18-21 October 2021
"Exploring a variety of critical approaches to AI that interrogate how AI at the border, and the bordering processes of AI, differentially affect and produce disabled, queer, gendered, and racialised subjects."
Image credit: Vicki Smith, Peaceful Mind, 2017, Oil on Canvas, 36 X 48 in. Bau-Xi Gallery, Toronto, Canada
Ana Valdivia will attend the Critical Borders conference organised by the Leverhulme Centre for the Future of Intelligence and the University of Cambridge Centre for Gender Studies. She will speak in the panel: 'AI, Nationalism, and the Borders of the Nation State: EU Borders' with her talk entitled 'Algorithmic oppression at the EU borders: how biometric systems are jeopardising fundamental migrants’ rights?'.
The process of transforming our everyday lives into quantifiable data is also transforming borders. Biometric data such as fingerprints, iris, voice or facial images are extracted from asylum-seekers and stored in information management systems to implement border controls as well as asylum and migration policies.
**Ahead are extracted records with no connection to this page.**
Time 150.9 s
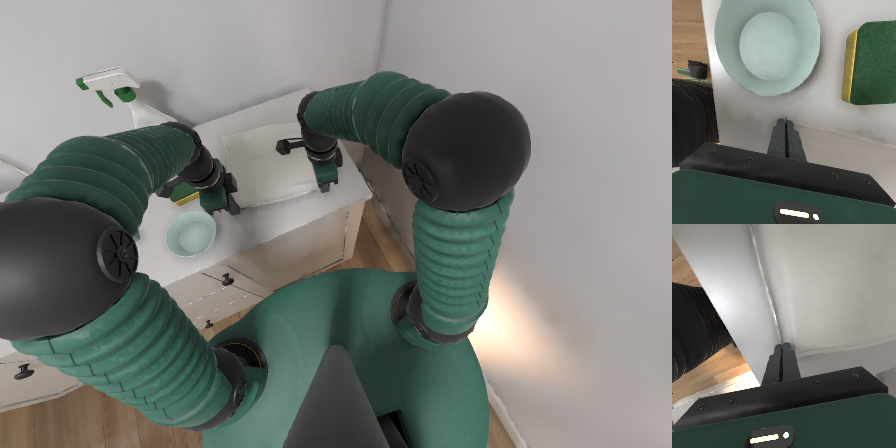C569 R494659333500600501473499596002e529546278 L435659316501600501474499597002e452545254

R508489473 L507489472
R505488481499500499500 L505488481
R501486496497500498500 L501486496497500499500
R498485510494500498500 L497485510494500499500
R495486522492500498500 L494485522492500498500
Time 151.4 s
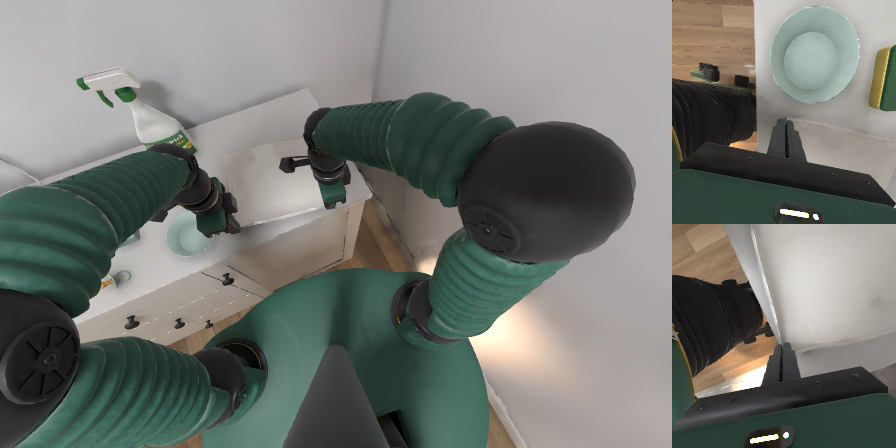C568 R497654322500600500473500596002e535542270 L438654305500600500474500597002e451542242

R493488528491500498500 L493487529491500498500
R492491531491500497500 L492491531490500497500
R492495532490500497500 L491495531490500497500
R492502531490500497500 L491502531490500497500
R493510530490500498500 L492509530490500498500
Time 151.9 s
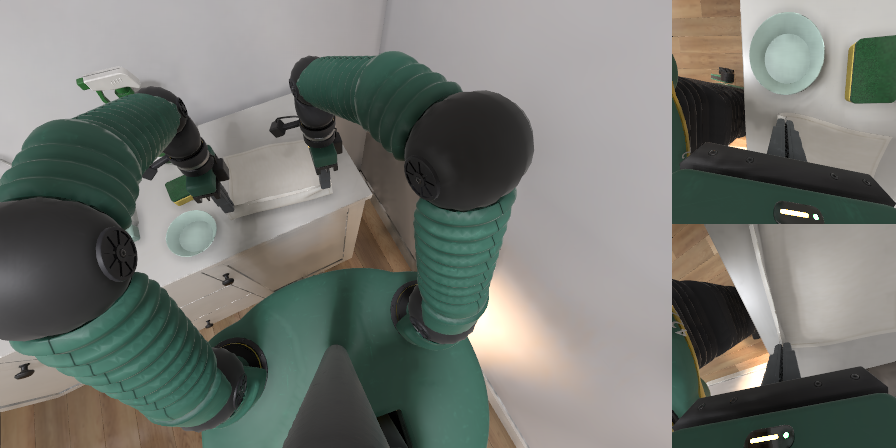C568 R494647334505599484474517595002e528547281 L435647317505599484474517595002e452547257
These systems are enhanced with algorithmic optimization systems, also referred as artificial intelligence (AI) or automated decision-making approaches, which are claimed to enable more efficient allocation of human and financial resources. Yet, little is known about the specification of the algorithms used and how it might impact on undocumented migrants’ rights: Which machine learning classifier is used? What is the precision of the model? And the ratio of false positive and negatives?
In the specific case of biometric systems developed at the EU borders, deep learning-based models are designed to match migrants and refugees in interoperable databases. The storage of biometric data in these systems allows police and border guards to identify and check whether a person is in possession of a visa within a Schengen state, which state is responsible for processing an asylum application, identify and return migrants or find criminal convictions. Therefore, false positive, i.e., a person being wrongly matched could have serious consequences such as deportations or asylum refusal. Furthermore, demographic biases embedded in the data used to train these algorithms can also affect fundamental rights.
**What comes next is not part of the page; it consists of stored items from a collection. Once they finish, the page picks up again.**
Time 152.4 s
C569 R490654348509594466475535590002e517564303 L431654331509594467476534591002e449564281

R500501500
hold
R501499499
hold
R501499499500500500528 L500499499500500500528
Through a systematic analysis of EU contracts in the migration industry, I will unveil which private actors are developing these systems and how much public money is invested. Then, I will critically examine the technical specificities of the biometric systems developed (accuracy, false positive rate, biases). Finally, I will shed light on the technological and socio-political assumptions of algorithmic oppression, thus raising concerns about how migrant’s rights are jeopardised at the EU’s datafied border.